Дверь ему отворил старый шумиловский дядька Клим Ильич, которого подьячий взял с собой в поход ради его великой верности – да и чтобы оставшаяся дома на Москве матушка была спокойна за сына.
– Слава те Господи! – воскликнул он. – Ну что? Разведали?
– Все как есть разведали, а теперь корми нас, дяденька, оголодали – мочи нет! – весело сказал всадник с подбитым глазом. – Холоден, голоден – царю не слуга!
И щегольски, перекинув прямую ногу через конскую шею, соскочил наземь, даже не коснувшись рукой седельной луки.
– С голоду брюхо не лопнет, только сморщится, – отвечал Ильич, высматривая второго всадника. Тот спешился подальше и не столь бойко.
– Опять? – строго спросил дядька.
– Да Клим же Ильич! Сил моих больше нет – слова ему поперек не скажи! Боярыня на сносях – пляши вокруг него да желания угадывай! А я человек простой, что на уме – то и на языке!..
– Помолчи ты. Петруха, поди сюда! – позвал дядька, и темнобровый насупленный Петруха подошел с конем в поводу. Ильич посмотрел, как молодцы отворачиваются друг от дружки, и тяжко вздохнул.
– Кто тебе, Ивашка, рожу-то изукрасил? – спросил наконец.
– Кабы я знал! Но и я на руку охулки не положил! Он, поди, там долго на карачках ползал, зубы собирал! – гордо ответил Ивашка.
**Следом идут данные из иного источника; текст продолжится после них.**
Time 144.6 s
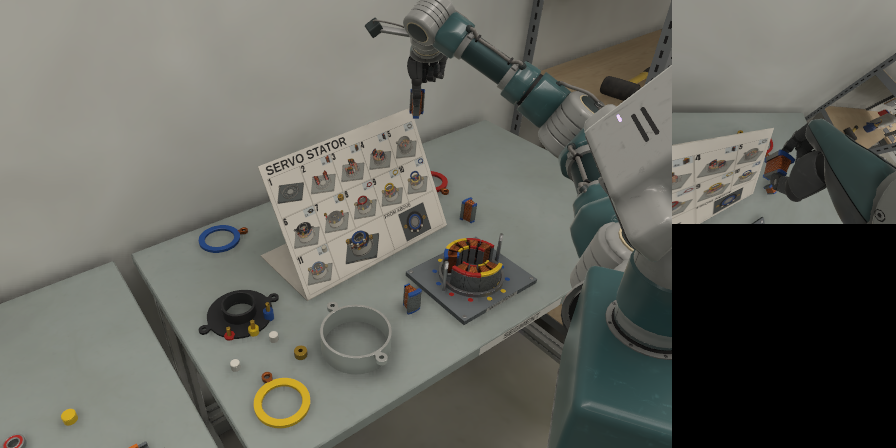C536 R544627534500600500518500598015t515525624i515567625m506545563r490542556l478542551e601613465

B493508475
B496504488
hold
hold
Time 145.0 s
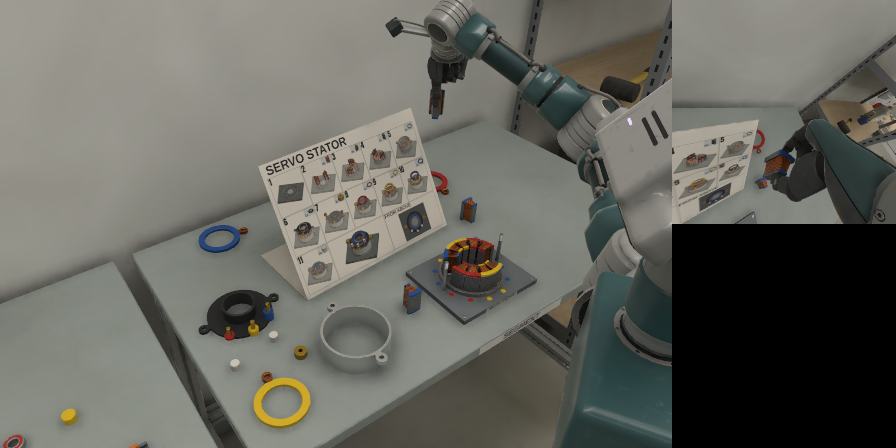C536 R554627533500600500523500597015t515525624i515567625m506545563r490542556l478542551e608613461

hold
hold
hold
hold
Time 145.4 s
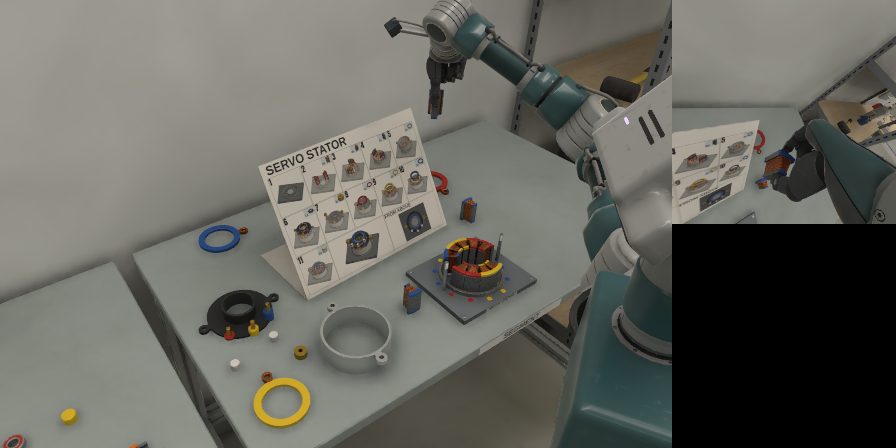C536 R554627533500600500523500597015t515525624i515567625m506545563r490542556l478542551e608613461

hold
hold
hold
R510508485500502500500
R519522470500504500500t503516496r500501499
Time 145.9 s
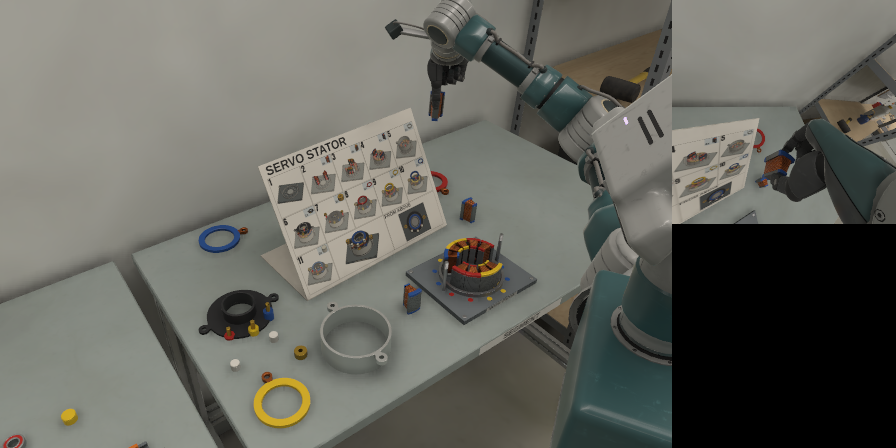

Тут Ильич вздохнул еще раз – не столь шумно, с заметным облегчением.
Того только недоставало, чтоб молодцы, посланные в Либаву с особым поручением, задрались и друг друга покалечили. Милостью Божьей обошлось!
– Петруха, ступай с конями под навес! Там Якушка в сене спит, растолкай, да чтоб хорошенько поводил бахматов. А ты, Ивашка, входи, – велел Ильич, – да не топай, как жеребец. Арсений Петрович отдыхать изволит.
– Да дело ведь спешное! Один? – Ивашка достал из седельных ольстров пистоли и, не глядя, передал конский повод Петрухе.
– Пока один.
И оба разом вздохнули. Плохо это было – что Шумилов сидит в светелке, никого к себе не допуская, и горюет. Даже если прячется, ссылаясь на обязательный для русского человека послеобеденный сон. Ильич понимал, что никакого сна там и в заводе нет, но идти против дедовского обычая не смел.
Ивашкино веселое нахальство тоже как-то попритихло, он скорчил унылую рожу и покивал. Плохо, что Шумилов сидит один, очень плохо. И управы на него, на дурака, нет – много чего привезли с собой в Курляндию, попа взять не догадались. Ближайший поп, который может вразумить, – в Друе, при воеводе Афанасии Лаврентьевиче Ордине-Нащокине.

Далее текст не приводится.